Cruelle immigration clandestine

Mise à jour le mercredi 22 avril 2009 à 14 h 54

Un texte de Lili Marin

Guillermo Villegas, Paulina Gaitan et Gerardo Taracena dans Sin Nombre

Photo: Alliance Films

Guillermo Villegas, Paulina Gaitan et Gerardo Taracena dans Sin Nombre

Tenter de gagner les États-Unis en voyageant sur les toits des trains de marchandises pendant plusieurs jours et plusieurs nuits n'a rien d'un pique-nique. C'est pourtant ce que font des milliers de personnes d'Amérique centrale, qui fuient la misère et espèrent une vie meilleure au pays de l'Oncle Sam.

Le réalisateur américain Cary Joji Fukunaga a lui aussi effectué la difficile traversée du Mexique avant de tourner Sin Nombre, son premier long métrage de fiction. Il a alors été témoin d'actes de banditisme de la part de membres de gangs, des Maras.

Cela lui a inspiré cette histoire où s'entrecroisent les destins d'une jeune femme partie du Honduras avec son père pour aller vivre au New Jersey et d'un jeune homme qui veut se sortir d'une organisation violente.

Au Festival de Sundance, Sin Nombre a remporté les prix de la meilleure réalisation et de la meilleure cinématographie dans la catégorie film dramatique.

Dans un souci de réalisme, Cary Joji Fukunaga a choisi une partie de sa distribution dans la rue, notamment Edgar Flores, qui joue le criminel malgré lui. Des centaines de figurants, qui incarnent la masse des migrants, ont participé au tournage, étalé seulement sur sept semaines.

L'action se déroule essentiellement en extérieur, montrant la beauté des paysages du sud. Souvent à hauteur d'homme, la caméra fait ressentir la menace que représentent les énormes monstres métalliques que sont les trains.

Une terreur sans nom

Sin Nombre, qui signifie « sans nom » en espagnol, vise à faire voir le point de vue de ces gens souvent stigmatisés, considérés comme une sous-classe dans les pays du Nord, et même au Mexique.

Le réalisateur qualifie son film de tragédie grecque, tandis que la productrice estime qu'il s'agit d'un western.

Le film décrit aussi l'emprise des gangs dans des milieux très défavorisés sur le plan socio-économique, où les liens familiaux se sont effilochés. On y voit un très jeune garçon se faire recruter et devenir un enfant-soldat consentant, content d'appartenir à une fraternité et d'avoir le pouvoir que donnent les armes, malgré ses scrupules quant à ce qu'on lui demande de commettre.

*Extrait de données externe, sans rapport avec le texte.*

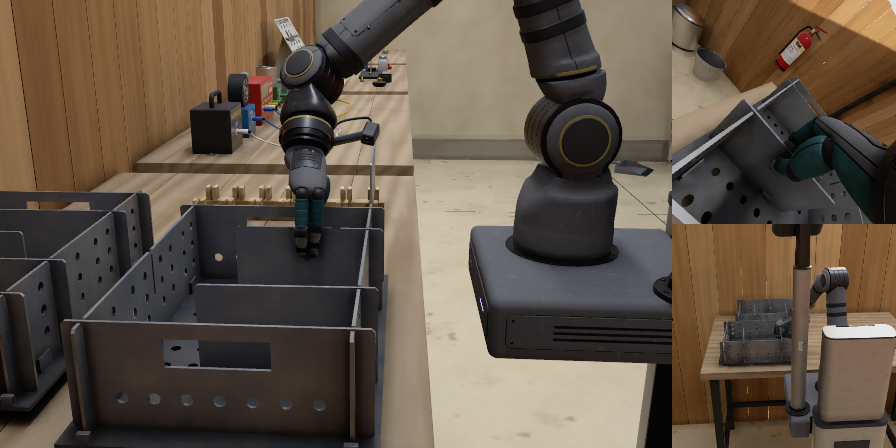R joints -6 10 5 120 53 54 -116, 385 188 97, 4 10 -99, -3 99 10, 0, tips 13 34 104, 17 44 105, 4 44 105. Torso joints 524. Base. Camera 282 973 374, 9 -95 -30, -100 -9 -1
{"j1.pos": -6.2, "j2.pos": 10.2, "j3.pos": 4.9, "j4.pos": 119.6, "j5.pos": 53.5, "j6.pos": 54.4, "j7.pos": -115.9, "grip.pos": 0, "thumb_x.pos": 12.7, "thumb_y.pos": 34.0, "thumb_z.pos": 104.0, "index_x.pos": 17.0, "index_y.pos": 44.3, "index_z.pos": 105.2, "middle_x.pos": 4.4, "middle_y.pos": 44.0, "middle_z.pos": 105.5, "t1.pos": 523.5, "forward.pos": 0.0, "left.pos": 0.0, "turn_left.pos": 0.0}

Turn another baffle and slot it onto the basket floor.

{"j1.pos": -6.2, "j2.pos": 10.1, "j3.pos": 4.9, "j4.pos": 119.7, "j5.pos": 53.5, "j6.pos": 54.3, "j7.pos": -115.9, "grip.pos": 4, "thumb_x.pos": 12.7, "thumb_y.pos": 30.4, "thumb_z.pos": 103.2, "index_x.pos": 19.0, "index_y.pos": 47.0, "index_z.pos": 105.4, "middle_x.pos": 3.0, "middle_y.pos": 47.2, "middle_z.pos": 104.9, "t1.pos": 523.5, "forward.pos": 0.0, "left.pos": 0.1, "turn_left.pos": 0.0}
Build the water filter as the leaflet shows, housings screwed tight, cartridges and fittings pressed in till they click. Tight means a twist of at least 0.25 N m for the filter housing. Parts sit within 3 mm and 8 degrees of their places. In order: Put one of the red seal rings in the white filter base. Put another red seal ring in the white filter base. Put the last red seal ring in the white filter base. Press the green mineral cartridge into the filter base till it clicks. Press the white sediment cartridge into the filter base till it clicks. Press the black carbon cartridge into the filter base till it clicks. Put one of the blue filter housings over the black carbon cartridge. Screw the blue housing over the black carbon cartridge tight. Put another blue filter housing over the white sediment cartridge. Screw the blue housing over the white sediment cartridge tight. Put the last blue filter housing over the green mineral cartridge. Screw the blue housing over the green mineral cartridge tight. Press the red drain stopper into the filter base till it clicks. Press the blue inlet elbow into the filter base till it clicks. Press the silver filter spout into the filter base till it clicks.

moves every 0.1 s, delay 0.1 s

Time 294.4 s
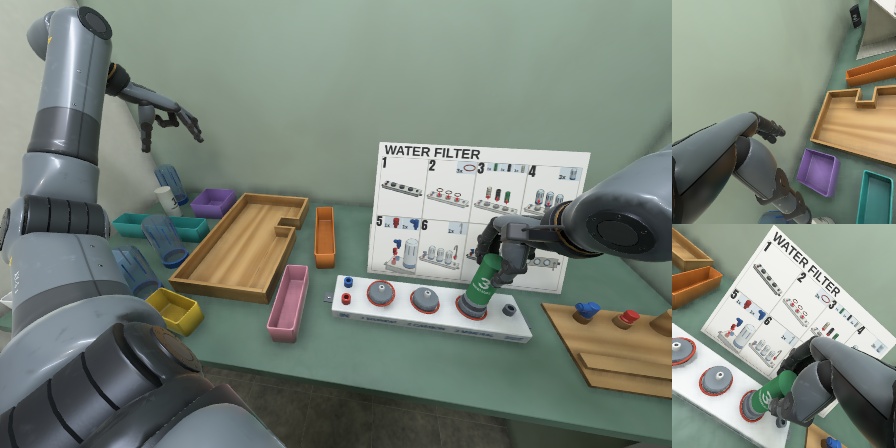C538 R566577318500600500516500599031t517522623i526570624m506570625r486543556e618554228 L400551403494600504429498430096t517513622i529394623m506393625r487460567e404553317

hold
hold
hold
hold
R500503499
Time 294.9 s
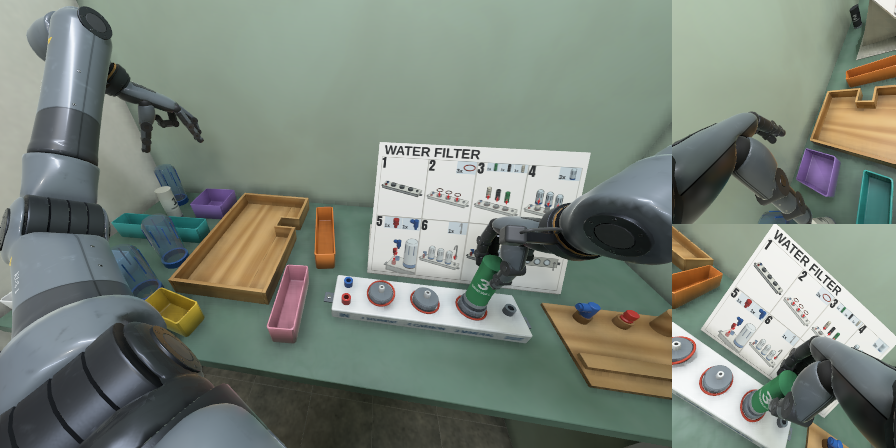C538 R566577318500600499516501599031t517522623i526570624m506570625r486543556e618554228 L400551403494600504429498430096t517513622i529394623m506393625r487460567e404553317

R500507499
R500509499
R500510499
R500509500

Au milieu de cet univers patriarcal et tribal, les jeunes filles apparaissent impuissantes.

Cary Joji Fukunaga

Photo: Alliance Films

Le réalisateur Cary Joji Fukunaga

Une équipe de haut calibre

Cary Joji Fukunaga a écrit le scénario de Sin Nombre à l'invitation du Festival de Sundance, qui avait bien apprécié son court métrage Victoria para Chino. Ce film portait sur des immigrants abandonnés dans un camion suffoquant au Texas.

Le cinéaste s'est entouré de la productrice Amy Kaufman, qui a travaillé à de nombreux films remarqués:

  • The constant gardener, de Fernando Meirelles
  • 21 grams, d'Alejandro Gonzalez Inarritu
  • Y tu mama tambien, d'Alfonso Cuaron

L'acteur mexicain Gael Garcia Bernal a agi à titre de producteur exécutif.